While with the view we take of the facts it is not necessary to decide the point now being considered, we are, however, of the opinion that the court ought not to presume the appointment of a trustee in order to set aside a decree and to defeat the claim acquired by the amended and supplemental bills.

It must be remembered that the bankruptcy proceedings involved in this case were instituted in behalf of one of two joint debtors. The record does not show that the partnership itself or the other member of the firm was made a-party to the proceeding, or .that a statement of partnership assets was made; nor was an allegation of a previous settlement of partnership affairs made. The bankruptcy act of 1898 provides the course to be pursued where a partnership is concerned and further provides that the creditors of the partnership shall elect the trustee, and how jurisdiction over unwilling partners is to be obtained. In the case at bar, only an individual petition was filed.

Bearing in mind the law of this state that partnership obligations are joint, and the detailed steps prescribed in the bankruptcy act for a partnership, we are of the opinion that the proceedings in bankruptcy shown in the record did not affect the rights or liens of appellees under their amended and supplemental bill, and in no view of the case the rights and lien of appellee acquired by the filing of their original bill.

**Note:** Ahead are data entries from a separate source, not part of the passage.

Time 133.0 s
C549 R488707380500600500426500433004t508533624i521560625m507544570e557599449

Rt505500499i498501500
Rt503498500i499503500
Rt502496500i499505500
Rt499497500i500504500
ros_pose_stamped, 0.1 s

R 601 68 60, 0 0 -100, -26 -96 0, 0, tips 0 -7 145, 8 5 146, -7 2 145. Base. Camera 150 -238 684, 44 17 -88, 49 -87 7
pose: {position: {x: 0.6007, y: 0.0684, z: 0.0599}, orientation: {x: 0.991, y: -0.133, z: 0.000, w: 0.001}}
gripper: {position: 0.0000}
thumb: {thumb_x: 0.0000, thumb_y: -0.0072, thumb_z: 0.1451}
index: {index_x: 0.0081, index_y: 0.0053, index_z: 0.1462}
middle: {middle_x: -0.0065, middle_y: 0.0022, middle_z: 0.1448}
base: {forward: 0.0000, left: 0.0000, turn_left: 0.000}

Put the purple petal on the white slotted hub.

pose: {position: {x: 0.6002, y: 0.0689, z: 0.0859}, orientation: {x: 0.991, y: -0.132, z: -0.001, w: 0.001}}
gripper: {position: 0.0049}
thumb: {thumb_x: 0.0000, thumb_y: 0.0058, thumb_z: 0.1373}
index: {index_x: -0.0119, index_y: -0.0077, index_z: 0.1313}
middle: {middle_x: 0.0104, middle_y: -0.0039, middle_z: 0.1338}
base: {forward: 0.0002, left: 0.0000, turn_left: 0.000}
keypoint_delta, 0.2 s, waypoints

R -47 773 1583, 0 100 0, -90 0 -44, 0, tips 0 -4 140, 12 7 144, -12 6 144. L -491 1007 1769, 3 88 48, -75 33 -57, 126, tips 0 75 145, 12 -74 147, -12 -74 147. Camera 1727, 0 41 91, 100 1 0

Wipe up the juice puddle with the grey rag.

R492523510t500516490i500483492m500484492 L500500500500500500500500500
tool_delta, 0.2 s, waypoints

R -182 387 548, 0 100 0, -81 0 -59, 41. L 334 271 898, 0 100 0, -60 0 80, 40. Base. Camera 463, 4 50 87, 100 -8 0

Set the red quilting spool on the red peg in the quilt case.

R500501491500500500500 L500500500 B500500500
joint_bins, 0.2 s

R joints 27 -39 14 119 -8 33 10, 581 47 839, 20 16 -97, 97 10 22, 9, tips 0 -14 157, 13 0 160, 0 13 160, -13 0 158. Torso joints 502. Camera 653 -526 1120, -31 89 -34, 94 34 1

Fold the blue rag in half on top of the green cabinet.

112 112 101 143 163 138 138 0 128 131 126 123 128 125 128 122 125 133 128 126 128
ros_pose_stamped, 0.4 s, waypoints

The industry of counsel on either side of this case has brought together cases apparently in conflict as to a partner’s right to discharge upon his individual petition, but after devoting the time at our command, we are clearly of the opinion that the proceedings in bankruptcy were not of such a nature as to affect appellees’ lien acquired under the amended and supplemental bill, or in any event under the original bill.

We find that the court did not err in refusing the motion of appellant for leave to amend her answer. Though many reasons may be urged why the decree in this case should be sustained, we are satisfied that the debtor had invested in the real estate in question, in the payment of taxes, interest and insurance, an amount of money far in excess of the judgment prior'to the filing of the original bill; and we find under the evidence that such payments were not made or credited in good faith upon any loan from appellant to her husband.

After considering the entire record and the authorities cited, we are of the opinion that the decree of the Circuit Court should be affirmed.